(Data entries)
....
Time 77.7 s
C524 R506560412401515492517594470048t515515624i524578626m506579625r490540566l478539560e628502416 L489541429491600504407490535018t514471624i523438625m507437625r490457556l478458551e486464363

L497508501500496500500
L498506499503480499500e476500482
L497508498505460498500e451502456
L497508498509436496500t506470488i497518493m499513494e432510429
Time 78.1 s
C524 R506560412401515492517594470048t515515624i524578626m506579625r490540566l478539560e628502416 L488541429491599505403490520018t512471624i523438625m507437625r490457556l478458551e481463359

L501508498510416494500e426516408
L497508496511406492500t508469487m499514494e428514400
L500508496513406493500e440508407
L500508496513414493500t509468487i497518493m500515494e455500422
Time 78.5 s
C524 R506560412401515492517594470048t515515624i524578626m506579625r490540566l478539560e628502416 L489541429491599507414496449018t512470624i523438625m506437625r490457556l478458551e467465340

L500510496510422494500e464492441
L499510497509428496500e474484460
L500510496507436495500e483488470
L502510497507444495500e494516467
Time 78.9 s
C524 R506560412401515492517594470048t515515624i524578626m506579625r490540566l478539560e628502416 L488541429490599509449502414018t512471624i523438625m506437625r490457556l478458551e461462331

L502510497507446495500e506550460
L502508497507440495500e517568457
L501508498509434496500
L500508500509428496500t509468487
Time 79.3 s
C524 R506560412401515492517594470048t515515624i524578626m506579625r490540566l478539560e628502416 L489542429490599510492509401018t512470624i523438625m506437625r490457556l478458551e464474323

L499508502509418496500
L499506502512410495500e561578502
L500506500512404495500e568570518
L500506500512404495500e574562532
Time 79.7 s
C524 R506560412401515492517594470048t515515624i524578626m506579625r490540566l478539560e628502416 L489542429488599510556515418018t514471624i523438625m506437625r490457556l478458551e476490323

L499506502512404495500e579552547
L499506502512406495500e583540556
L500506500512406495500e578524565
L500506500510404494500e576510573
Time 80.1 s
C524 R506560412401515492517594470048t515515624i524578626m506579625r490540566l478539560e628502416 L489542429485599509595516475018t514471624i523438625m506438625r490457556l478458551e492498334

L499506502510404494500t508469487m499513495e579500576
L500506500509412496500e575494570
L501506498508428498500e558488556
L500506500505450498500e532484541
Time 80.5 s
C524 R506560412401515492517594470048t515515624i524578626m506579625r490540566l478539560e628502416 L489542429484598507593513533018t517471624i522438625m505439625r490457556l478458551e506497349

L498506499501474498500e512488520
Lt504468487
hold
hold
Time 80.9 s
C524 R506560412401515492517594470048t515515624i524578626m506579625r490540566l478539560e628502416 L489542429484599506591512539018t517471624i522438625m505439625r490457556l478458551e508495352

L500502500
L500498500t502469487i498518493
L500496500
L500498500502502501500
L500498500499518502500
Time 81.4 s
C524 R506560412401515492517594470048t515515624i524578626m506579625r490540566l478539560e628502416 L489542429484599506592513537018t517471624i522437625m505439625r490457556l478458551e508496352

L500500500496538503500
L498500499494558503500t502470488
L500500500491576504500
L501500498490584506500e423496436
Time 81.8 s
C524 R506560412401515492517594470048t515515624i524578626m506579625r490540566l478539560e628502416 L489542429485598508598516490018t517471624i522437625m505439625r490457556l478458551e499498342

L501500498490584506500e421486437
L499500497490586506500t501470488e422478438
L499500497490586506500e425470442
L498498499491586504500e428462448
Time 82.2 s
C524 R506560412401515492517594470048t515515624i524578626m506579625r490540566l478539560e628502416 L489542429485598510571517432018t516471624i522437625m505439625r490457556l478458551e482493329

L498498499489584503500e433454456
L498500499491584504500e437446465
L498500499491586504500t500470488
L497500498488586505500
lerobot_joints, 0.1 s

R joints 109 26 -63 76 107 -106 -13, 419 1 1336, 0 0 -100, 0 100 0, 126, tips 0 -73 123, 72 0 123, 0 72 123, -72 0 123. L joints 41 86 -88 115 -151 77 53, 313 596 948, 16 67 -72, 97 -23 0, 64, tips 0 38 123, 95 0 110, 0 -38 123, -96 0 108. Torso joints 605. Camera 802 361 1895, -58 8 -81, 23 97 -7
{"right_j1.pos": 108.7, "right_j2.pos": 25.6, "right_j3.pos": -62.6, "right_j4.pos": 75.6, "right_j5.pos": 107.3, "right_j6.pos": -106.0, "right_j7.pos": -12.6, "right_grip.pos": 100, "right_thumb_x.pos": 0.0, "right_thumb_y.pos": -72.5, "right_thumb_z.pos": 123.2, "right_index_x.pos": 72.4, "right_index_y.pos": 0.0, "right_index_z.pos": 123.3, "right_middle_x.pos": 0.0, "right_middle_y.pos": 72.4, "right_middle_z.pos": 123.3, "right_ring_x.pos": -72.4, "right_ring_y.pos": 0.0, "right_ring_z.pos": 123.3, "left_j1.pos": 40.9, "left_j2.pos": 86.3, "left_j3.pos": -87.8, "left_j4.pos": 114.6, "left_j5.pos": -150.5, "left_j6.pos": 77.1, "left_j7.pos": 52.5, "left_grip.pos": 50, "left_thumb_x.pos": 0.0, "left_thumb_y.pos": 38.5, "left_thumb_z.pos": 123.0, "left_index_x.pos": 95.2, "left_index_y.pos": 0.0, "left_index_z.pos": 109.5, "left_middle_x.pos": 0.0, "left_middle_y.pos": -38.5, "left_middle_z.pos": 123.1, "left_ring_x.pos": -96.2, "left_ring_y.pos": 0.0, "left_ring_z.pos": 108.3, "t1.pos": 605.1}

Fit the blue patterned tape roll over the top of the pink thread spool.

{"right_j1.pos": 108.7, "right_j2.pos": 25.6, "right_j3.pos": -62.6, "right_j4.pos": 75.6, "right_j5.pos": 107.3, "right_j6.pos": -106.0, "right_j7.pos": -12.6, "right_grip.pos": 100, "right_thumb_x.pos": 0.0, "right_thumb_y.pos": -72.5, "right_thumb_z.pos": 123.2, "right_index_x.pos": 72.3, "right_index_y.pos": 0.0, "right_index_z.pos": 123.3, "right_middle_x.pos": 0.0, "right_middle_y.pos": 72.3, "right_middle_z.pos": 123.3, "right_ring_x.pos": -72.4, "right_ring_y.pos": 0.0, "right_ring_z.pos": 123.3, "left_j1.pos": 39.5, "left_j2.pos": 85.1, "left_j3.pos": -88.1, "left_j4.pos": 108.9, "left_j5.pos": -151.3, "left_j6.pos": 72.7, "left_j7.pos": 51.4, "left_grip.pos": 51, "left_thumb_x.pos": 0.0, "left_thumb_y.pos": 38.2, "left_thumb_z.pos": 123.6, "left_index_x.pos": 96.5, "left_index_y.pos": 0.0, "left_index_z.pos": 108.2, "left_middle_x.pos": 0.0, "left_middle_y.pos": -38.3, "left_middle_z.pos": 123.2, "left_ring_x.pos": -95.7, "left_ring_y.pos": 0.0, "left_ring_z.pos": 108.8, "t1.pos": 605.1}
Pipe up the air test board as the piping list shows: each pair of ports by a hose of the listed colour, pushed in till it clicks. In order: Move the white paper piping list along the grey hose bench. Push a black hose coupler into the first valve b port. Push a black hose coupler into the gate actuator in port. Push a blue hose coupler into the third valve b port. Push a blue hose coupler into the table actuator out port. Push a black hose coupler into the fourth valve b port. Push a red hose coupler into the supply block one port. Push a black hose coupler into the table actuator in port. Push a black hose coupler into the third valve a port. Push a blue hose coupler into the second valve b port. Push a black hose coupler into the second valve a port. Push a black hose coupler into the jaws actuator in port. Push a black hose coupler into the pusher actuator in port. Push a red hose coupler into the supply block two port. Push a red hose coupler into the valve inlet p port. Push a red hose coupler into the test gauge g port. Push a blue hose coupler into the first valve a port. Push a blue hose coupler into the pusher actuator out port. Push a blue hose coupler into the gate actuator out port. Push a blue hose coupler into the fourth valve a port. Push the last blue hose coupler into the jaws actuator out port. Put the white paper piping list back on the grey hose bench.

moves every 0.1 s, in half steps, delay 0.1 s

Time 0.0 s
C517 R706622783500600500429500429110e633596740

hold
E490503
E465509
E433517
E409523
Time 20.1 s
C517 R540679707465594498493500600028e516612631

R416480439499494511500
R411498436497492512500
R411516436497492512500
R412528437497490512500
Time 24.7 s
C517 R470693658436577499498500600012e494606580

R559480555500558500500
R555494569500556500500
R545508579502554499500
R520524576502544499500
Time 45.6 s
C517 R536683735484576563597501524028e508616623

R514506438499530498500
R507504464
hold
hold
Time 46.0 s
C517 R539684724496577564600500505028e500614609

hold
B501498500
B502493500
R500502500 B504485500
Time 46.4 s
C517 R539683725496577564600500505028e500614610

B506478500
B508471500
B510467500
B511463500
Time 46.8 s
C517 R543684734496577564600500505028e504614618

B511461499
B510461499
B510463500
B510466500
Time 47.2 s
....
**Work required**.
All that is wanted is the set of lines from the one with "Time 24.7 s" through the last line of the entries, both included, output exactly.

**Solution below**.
Time 24.7 s
C517 R470693658436577499498500600012e494606580

R559480555500558500500
R555494569500556500500
R545508579502554499500
R520524576502544499500
Time 45.6 s
C517 R536683735484576563597501524028e508616623

R514506438499530498500
R507504464
hold
hold
Time 46.0 s
C517 R539684724496577564600500505028e500614609

hold
B501498500
B502493500
R500502500 B504485500
Time 46.4 s
C517 R539683725496577564600500505028e500614610

B506478500
B508471500
B510467500
B511463500
Time 46.8 s
C517 R543684734496577564600500505028e504614618

B511461499
B510461499
B510463500
B510466500
Time 47.2 s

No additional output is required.